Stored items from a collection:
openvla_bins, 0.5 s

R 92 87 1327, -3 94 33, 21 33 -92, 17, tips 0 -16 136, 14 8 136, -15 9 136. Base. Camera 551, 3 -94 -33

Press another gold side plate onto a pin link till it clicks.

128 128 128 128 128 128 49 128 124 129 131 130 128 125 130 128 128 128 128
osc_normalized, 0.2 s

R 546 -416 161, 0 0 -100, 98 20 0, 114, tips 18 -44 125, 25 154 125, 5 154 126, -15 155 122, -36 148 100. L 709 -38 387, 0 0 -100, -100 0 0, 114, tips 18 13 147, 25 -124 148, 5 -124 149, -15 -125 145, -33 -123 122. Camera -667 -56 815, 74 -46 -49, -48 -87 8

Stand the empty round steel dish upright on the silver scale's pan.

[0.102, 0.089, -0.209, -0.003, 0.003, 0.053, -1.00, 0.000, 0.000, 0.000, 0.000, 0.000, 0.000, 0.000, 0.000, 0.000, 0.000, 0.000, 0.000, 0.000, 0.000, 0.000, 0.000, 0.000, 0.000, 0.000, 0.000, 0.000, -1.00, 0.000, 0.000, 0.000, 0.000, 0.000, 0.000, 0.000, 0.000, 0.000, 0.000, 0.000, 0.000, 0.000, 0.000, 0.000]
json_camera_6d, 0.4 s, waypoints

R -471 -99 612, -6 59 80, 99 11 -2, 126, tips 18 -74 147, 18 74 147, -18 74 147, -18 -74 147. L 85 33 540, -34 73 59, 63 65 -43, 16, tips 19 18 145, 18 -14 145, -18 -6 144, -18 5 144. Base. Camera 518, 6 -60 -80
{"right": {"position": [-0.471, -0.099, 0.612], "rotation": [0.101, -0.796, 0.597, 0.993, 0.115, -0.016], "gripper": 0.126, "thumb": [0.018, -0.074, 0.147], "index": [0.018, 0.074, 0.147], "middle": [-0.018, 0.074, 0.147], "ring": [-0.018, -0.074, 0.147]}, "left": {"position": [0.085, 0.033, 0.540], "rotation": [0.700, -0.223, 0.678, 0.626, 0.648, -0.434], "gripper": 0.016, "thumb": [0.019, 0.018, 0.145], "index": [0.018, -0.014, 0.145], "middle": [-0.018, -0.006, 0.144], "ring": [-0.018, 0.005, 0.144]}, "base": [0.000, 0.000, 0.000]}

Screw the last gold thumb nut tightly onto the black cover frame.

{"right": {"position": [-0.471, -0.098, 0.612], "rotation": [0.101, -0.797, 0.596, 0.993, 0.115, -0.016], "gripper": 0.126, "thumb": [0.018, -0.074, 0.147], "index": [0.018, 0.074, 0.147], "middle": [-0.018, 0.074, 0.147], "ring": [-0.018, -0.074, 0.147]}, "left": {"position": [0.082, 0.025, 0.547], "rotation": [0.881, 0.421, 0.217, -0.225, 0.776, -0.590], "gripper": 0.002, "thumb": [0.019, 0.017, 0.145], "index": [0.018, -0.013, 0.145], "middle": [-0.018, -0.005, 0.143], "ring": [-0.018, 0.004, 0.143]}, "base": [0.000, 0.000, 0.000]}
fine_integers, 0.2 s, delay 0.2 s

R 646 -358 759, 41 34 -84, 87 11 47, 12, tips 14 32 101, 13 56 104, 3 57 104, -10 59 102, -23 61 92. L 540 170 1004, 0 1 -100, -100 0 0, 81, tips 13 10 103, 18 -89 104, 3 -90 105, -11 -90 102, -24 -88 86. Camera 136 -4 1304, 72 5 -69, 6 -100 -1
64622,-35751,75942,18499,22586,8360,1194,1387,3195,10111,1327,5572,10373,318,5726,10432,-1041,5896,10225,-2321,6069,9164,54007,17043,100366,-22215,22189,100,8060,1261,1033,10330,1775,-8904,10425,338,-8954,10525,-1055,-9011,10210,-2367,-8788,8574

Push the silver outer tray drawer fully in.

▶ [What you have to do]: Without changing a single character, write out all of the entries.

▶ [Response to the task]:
openvla_bins, 0.5 s

R 92 87 1327, -3 94 33, 21 33 -92, 17, tips 0 -16 136, 14 8 136, -15 9 136. Base. Camera 551, 3 -94 -33

Press another gold side plate onto a pin link till it clicks.

128 128 128 128 128 128 49 128 124 129 131 130 128 125 130 128 128 128 128
osc_normalized, 0.2 s

R 546 -416 161, 0 0 -100, 98 20 0, 114, tips 18 -44 125, 25 154 125, 5 154 126, -15 155 122, -36 148 100. L 709 -38 387, 0 0 -100, -100 0 0, 114, tips 18 13 147, 25 -124 148, 5 -124 149, -15 -125 145, -33 -123 122. Camera -667 -56 815, 74 -46 -49, -48 -87 8

Stand the empty round steel dish upright on the silver scale's pan.

[0.102, 0.089, -0.209, -0.003, 0.003, 0.053, -1.00, 0.000, 0.000, 0.000, 0.000, 0.000, 0.000, 0.000, 0.000, 0.000, 0.000, 0.000, 0.000, 0.000, 0.000, 0.000, 0.000, 0.000, 0.000, 0.000, 0.000, 0.000, -1.00, 0.000, 0.000, 0.000, 0.000, 0.000, 0.000, 0.000, 0.000, 0.000, 0.000, 0.000, 0.000, 0.000, 0.000, 0.000]
json_camera_6d, 0.4 s, waypoints

R -471 -99 612, -6 59 80, 99 11 -2, 126, tips 18 -74 147, 18 74 147, -18 74 147, -18 -74 147. L 85 33 540, -34 73 59, 63 65 -43, 16, tips 19 18 145, 18 -14 145, -18 -6 144, -18 5 144. Base. Camera 518, 6 -60 -80
{"right": {"position": [-0.471, -0.099, 0.612], "rotation": [0.101, -0.796, 0.597, 0.993, 0.115, -0.016], "gripper": 0.126, "thumb": [0.018, -0.074, 0.147], "index": [0.018, 0.074, 0.147], "middle": [-0.018, 0.074, 0.147], "ring": [-0.018, -0.074, 0.147]}, "left": {"position": [0.085, 0.033, 0.540], "rotation": [0.700, -0.223, 0.678, 0.626, 0.648, -0.434], "gripper": 0.016, "thumb": [0.019, 0.018, 0.145], "index": [0.018, -0.014, 0.145], "middle": [-0.018, -0.006, 0.144], "ring": [-0.018, 0.005, 0.144]}, "base": [0.000, 0.000, 0.000]}

Screw the last gold thumb nut tightly onto the black cover frame.

{"right": {"position": [-0.471, -0.098, 0.612], "rotation": [0.101, -0.797, 0.596, 0.993, 0.115, -0.016], "gripper": 0.126, "thumb": [0.018, -0.074, 0.147], "index": [0.018, 0.074, 0.147], "middle": [-0.018, 0.074, 0.147], "ring": [-0.018, -0.074, 0.147]}, "left": {"position": [0.082, 0.025, 0.547], "rotation": [0.881, 0.421, 0.217, -0.225, 0.776, -0.590], "gripper": 0.002, "thumb": [0.019, 0.017, 0.145], "index": [0.018, -0.013, 0.145], "middle": [-0.018, -0.005, 0.143], "ring": [-0.018, 0.004, 0.143]}, "base": [0.000, 0.000, 0.000]}
fine_integers, 0.2 s, delay 0.2 s

R 646 -358 759, 41 34 -84, 87 11 47, 12, tips 14 32 101, 13 56 104, 3 57 104, -10 59 102, -23 61 92. L 540 170 1004, 0 1 -100, -100 0 0, 81, tips 13 10 103, 18 -89 104, 3 -90 105, -11 -90 102, -24 -88 86. Camera 136 -4 1304, 72 5 -69, 6 -100 -1
64622,-35751,75942,18499,22586,8360,1194,1387,3195,10111,1327,5572,10373,318,5726,10432,-1041,5896,10225,-2321,6069,9164,54007,17043,100366,-22215,22189,100,8060,1261,1033,10330,1775,-8904,10425,338,-8954,10525,-1055,-9011,10210,-2367,-8788,8574

Push the silver outer tray drawer fully in.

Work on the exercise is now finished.